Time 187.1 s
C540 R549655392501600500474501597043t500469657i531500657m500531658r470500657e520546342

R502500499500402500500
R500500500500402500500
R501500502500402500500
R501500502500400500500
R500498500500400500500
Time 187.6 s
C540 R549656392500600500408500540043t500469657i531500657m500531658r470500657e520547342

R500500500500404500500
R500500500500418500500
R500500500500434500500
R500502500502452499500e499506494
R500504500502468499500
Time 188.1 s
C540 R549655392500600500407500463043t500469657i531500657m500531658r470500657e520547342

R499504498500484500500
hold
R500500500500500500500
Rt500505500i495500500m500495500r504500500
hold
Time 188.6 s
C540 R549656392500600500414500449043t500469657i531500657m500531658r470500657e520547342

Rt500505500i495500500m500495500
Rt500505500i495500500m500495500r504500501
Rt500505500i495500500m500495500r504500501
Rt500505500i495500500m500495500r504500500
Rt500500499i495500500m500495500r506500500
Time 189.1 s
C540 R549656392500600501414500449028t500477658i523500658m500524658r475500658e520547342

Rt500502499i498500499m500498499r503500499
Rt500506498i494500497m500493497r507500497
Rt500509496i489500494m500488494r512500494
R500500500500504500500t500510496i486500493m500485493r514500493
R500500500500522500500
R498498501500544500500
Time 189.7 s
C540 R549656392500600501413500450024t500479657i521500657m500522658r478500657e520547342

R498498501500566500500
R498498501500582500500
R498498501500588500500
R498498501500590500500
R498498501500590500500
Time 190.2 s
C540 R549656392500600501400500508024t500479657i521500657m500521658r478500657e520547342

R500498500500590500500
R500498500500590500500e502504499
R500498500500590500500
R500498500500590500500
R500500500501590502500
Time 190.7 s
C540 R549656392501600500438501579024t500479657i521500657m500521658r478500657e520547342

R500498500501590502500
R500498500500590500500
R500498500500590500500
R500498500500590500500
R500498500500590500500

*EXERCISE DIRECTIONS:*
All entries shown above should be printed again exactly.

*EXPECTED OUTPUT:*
Time 187.1 s
C540 R549655392501600500474501597043t500469657i531500657m500531658r470500657e520546342

R502500499500402500500
R500500500500402500500
R501500502500402500500
R501500502500400500500
R500498500500400500500
Time 187.6 s
C540 R549656392500600500408500540043t500469657i531500657m500531658r470500657e520547342

R500500500500404500500
R500500500500418500500
R500500500500434500500
R500502500502452499500e499506494
R500504500502468499500
Time 188.1 s
C540 R549655392500600500407500463043t500469657i531500657m500531658r470500657e520547342

R499504498500484500500
hold
R500500500500500500500
Rt500505500i495500500m500495500r504500500
hold
Time 188.6 s
C540 R549656392500600500414500449043t500469657i531500657m500531658r470500657e520547342

Rt500505500i495500500m500495500
Rt500505500i495500500m500495500r504500501
Rt500505500i495500500m500495500r504500501
Rt500505500i495500500m500495500r504500500
Rt500500499i495500500m500495500r506500500
Time 189.1 s
C540 R549656392500600501414500449028t500477658i523500658m500524658r475500658e520547342

Rt500502499i498500499m500498499r503500499
Rt500506498i494500497m500493497r507500497
Rt500509496i489500494m500488494r512500494
R500500500500504500500t500510496i486500493m500485493r514500493
R500500500500522500500
R498498501500544500500
Time 189.7 s
C540 R549656392500600501413500450024t500479657i521500657m500522658r478500657e520547342

R498498501500566500500
R498498501500582500500
R498498501500588500500
R498498501500590500500
R498498501500590500500
Time 190.2 s
C540 R549656392500600501400500508024t500479657i521500657m500521658r478500657e520547342

R500498500500590500500
R500498500500590500500e502504499
R500498500500590500500
R500498500500590500500
R500500500501590502500
Time 190.7 s
C540 R549656392501600500438501579024t500479657i521500657m500521658r478500657e520547342

R500498500501590502500
R500498500500590500500
R500498500500590500500
R500498500500590500500
R500498500500590500500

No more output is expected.